MFA graduate student Monica Johnson found unwanted fame for showing up in Zuccotti Park last November to talk about the $88,000 in debt she accumulated during college and graduate school. She understands those who criticize her for a costly degree choice.

"At this point, I'd never say an MFA is the best degree, but there was a logical line of reasoning that led me here," Johnson says. "Both of my parents have associate degrees from a technical art school in Michigan, and both of them were able to have viable careers." She points out that not even law school is a safe bet these days. The job market is having a hard time absorbing new law graduates, and as a result, the number of students taking the LSAT has dropped by 25 percent over the past two years.

"I wasn't comfortable taking out the loans, and I kept asking people, 'Is this what you're supposed to do?' I'm not blaming anyone, but now I wish someone would have pulled me back. Everybody said, 'You just got to do it.'"

Johnson says her big mistake was starting her master's at Pratt Institute, where she borrowed more than $40,000 to cover one year's tuition, before leaving to enroll in an integrated-media art program at Hunter College. "I have a job, and I'm paying only $1,000 a class," she says. "It really is the price tag that's the problem, I think."
 
Facing the Future
The students gathered in front of St. Francis College in Brooklyn don't look like the next class of suckers, but everyone interviewed during a recent lunch hour was thinking about graduate school. Most claimed a graduate degree is now necessary to get a good job.

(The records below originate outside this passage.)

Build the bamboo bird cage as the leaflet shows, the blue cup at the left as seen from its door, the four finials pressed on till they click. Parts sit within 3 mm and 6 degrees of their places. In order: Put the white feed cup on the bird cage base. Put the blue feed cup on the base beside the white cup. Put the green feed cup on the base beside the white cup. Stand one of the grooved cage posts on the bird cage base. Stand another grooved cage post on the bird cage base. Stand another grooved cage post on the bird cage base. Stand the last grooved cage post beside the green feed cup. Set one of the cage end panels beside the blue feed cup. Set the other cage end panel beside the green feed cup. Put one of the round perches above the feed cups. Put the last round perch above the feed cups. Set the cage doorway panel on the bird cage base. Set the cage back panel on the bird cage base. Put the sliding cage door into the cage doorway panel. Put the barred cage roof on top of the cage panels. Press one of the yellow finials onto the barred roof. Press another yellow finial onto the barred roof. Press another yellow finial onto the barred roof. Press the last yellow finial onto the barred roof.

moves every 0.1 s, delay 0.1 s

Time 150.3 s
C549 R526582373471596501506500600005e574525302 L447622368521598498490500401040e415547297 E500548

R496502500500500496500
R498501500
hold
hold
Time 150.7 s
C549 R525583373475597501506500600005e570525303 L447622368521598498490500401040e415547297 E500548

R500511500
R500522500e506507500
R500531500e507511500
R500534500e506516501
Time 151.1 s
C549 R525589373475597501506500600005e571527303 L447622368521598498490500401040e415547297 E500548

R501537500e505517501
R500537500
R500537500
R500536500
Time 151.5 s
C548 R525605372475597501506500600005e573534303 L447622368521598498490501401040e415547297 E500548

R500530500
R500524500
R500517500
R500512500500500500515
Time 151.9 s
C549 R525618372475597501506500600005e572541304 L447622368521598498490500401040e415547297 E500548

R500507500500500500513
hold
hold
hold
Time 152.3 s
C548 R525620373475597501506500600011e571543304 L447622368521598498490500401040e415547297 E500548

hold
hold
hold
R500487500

"Going to grad school gives you an advantage, but so many people go," says Christopher Santoro, a junior from Dyker Heights. "Grad school's become what college was 30 years ago."
Santoro has paid for his education with Stafford loans. Tuition at St. Francis is $18,100 a year, and 95 percent of students receive financial aid. "It's going to take a while to pay off all the loans," Santoro says. "Especially if I go to law school, it will be a lot, lot more. But I have to do it. I'm even contemplating going to grad school in engineering because law-school graduates are having a hard time getting jobs. My mother is the head of human resources at a bank, and she says everybody they hire is coming out of an Ivy League school.

"It's good that Obama's talking about financial aid," Santoro says, and he doesn't blame the president for taking the subsidy away from federal loans for graduate students. The student-debt crisis is another inherited mess, he says. "I'm a libertarian, but if I had to vote right now, I'd vote for Obama. I don't like anyone on the Republican side. We have no choice."